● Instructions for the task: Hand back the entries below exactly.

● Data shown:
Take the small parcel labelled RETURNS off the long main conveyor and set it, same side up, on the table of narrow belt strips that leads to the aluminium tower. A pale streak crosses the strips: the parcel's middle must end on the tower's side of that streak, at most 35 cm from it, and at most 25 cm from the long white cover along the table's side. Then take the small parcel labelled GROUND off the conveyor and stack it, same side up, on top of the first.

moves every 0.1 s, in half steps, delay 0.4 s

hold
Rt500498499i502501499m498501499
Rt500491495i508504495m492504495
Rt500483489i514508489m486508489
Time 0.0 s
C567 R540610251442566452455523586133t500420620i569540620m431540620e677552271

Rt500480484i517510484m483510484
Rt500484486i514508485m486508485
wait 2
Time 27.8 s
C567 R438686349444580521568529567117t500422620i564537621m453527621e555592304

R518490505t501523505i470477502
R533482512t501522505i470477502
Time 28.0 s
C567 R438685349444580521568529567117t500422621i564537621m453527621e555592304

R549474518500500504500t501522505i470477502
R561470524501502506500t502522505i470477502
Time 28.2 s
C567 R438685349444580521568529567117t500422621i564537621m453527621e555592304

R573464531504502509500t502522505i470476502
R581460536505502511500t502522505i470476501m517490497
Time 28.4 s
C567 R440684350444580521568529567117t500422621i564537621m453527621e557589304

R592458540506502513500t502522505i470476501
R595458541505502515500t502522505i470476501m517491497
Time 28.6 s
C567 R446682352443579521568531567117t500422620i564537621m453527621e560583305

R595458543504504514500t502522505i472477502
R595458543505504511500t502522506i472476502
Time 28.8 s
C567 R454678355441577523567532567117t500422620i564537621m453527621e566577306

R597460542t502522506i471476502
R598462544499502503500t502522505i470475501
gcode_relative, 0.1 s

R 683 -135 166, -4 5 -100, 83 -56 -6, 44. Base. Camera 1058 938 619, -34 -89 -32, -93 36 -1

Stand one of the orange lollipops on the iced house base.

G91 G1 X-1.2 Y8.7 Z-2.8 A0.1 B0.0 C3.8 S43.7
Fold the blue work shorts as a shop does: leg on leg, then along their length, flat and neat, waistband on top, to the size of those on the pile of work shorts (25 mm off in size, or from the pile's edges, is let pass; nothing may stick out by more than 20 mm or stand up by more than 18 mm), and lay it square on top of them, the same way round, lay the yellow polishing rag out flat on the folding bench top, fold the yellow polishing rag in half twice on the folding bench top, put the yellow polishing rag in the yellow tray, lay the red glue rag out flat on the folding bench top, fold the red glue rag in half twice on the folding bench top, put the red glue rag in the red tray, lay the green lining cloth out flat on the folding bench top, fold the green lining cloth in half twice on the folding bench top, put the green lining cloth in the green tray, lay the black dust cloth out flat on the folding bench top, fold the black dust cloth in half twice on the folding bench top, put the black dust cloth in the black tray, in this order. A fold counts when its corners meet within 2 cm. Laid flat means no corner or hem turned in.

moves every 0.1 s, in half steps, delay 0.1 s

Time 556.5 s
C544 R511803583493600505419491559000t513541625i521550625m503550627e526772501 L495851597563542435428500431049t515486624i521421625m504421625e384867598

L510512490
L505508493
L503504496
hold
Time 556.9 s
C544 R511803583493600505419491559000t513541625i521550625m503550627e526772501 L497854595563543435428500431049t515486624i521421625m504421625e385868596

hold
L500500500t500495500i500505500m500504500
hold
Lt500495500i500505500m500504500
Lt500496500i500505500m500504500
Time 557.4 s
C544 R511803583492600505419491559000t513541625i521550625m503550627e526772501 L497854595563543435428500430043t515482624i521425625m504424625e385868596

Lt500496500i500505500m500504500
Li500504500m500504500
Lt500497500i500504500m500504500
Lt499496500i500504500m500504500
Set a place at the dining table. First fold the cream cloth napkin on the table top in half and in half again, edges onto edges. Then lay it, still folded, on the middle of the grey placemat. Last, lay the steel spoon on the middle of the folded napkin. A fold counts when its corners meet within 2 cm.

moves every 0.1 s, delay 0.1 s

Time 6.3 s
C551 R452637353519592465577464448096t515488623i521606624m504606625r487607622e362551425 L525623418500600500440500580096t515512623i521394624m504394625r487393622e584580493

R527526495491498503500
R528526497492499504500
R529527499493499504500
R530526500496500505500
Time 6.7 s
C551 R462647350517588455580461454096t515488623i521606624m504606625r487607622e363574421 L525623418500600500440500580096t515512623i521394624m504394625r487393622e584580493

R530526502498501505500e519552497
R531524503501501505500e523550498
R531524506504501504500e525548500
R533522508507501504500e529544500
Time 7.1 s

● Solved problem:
Take the small parcel labelled RETURNS off the long main conveyor and set it, same side up, on the table of narrow belt strips that leads to the aluminium tower. A pale streak crosses the strips: the parcel's middle must end on the tower's side of that streak, at most 35 cm from it, and at most 25 cm from the long white cover along the table's side. Then take the small parcel labelled GROUND off the conveyor and stack it, same side up, on top of the first.

moves every 0.1 s, in half steps, delay 0.4 s

hold
Rt500498499i502501499m498501499
Rt500491495i508504495m492504495
Rt500483489i514508489m486508489
Time 0.0 s
C567 R540610251442566452455523586133t500420620i569540620m431540620e677552271

Rt500480484i517510484m483510484
Rt500484486i514508485m486508485
wait 2
Time 27.8 s
C567 R438686349444580521568529567117t500422620i564537621m453527621e555592304

R518490505t501523505i470477502
R533482512t501522505i470477502
Time 28.0 s
C567 R438685349444580521568529567117t500422621i564537621m453527621e555592304

R549474518500500504500t501522505i470477502
R561470524501502506500t502522505i470477502
Time 28.2 s
C567 R438685349444580521568529567117t500422621i564537621m453527621e555592304

R573464531504502509500t502522505i470476502
R581460536505502511500t502522505i470476501m517490497
Time 28.4 s
C567 R440684350444580521568529567117t500422621i564537621m453527621e557589304

R592458540506502513500t502522505i470476501
R595458541505502515500t502522505i470476501m517491497
Time 28.6 s
C567 R446682352443579521568531567117t500422620i564537621m453527621e560583305

R595458543504504514500t502522505i472477502
R595458543505504511500t502522506i472476502
Time 28.8 s
C567 R454678355441577523567532567117t500422620i564537621m453527621e566577306

R597460542t502522506i471476502
R598462544499502503500t502522505i470475501
gcode_relative, 0.1 s

R 683 -135 166, -4 5 -100, 83 -56 -6, 44. Base. Camera 1058 938 619, -34 -89 -32, -93 36 -1

Stand one of the orange lollipops on the iced house base.

G91 G1 X-1.2 Y8.7 Z-2.8 A0.1 B0.0 C3.8 S43.7
Fold the blue work shorts as a shop does: leg on leg, then along their length, flat and neat, waistband on top, to the size of those on the pile of work shorts (25 mm off in size, or from the pile's edges, is let pass; nothing may stick out by more than 20 mm or stand up by more than 18 mm), and lay it square on top of them, the same way round, lay the yellow polishing rag out flat on the folding bench top, fold the yellow polishing rag in half twice on the folding bench top, put the yellow polishing rag in the yellow tray, lay the red glue rag out flat on the folding bench top, fold the red glue rag in half twice on the folding bench top, put the red glue rag in the red tray, lay the green lining cloth out flat on the folding bench top, fold the green lining cloth in half twice on the folding bench top, put the green lining cloth in the green tray, lay the black dust cloth out flat on the folding bench top, fold the black dust cloth in half twice on the folding bench top, put the black dust cloth in the black tray, in this order. A fold counts when its corners meet within 2 cm. Laid flat means no corner or hem turned in.

moves every 0.1 s, in half steps, delay 0.1 s

Time 556.5 s
C544 R511803583493600505419491559000t513541625i521550625m503550627e526772501 L495851597563542435428500431049t515486624i521421625m504421625e384867598

L510512490
L505508493
L503504496
hold
Time 556.9 s
C544 R511803583493600505419491559000t513541625i521550625m503550627e526772501 L497854595563543435428500431049t515486624i521421625m504421625e385868596

hold
L500500500t500495500i500505500m500504500
hold
Lt500495500i500505500m500504500
Lt500496500i500505500m500504500
Time 557.4 s
C544 R511803583492600505419491559000t513541625i521550625m503550627e526772501 L497854595563543435428500430043t515482624i521425625m504424625e385868596

Lt500496500i500505500m500504500
Li500504500m500504500
Lt500497500i500504500m500504500
Lt499496500i500504500m500504500
Set a place at the dining table. First fold the cream cloth napkin on the table top in half and in half again, edges onto edges. Then lay it, still folded, on the middle of the grey placemat. Last, lay the steel spoon on the middle of the folded napkin. A fold counts when its corners meet within 2 cm.

moves every 0.1 s, delay 0.1 s

Time 6.3 s
C551 R452637353519592465577464448096t515488623i521606624m504606625r487607622e362551425 L525623418500600500440500580096t515512623i521394624m504394625r487393622e584580493

R527526495491498503500
R528526497492499504500
R529527499493499504500
R530526500496500505500
Time 6.7 s
C551 R462647350517588455580461454096t515488623i521606624m504606625r487607622e363574421 L525623418500600500440500580096t515512623i521394624m504394625r487393622e584580493

R530526502498501505500e519552497
R531524503501501505500e523550498
R531524506504501504500e525548500
R533522508507501504500e529544500
Time 7.1 s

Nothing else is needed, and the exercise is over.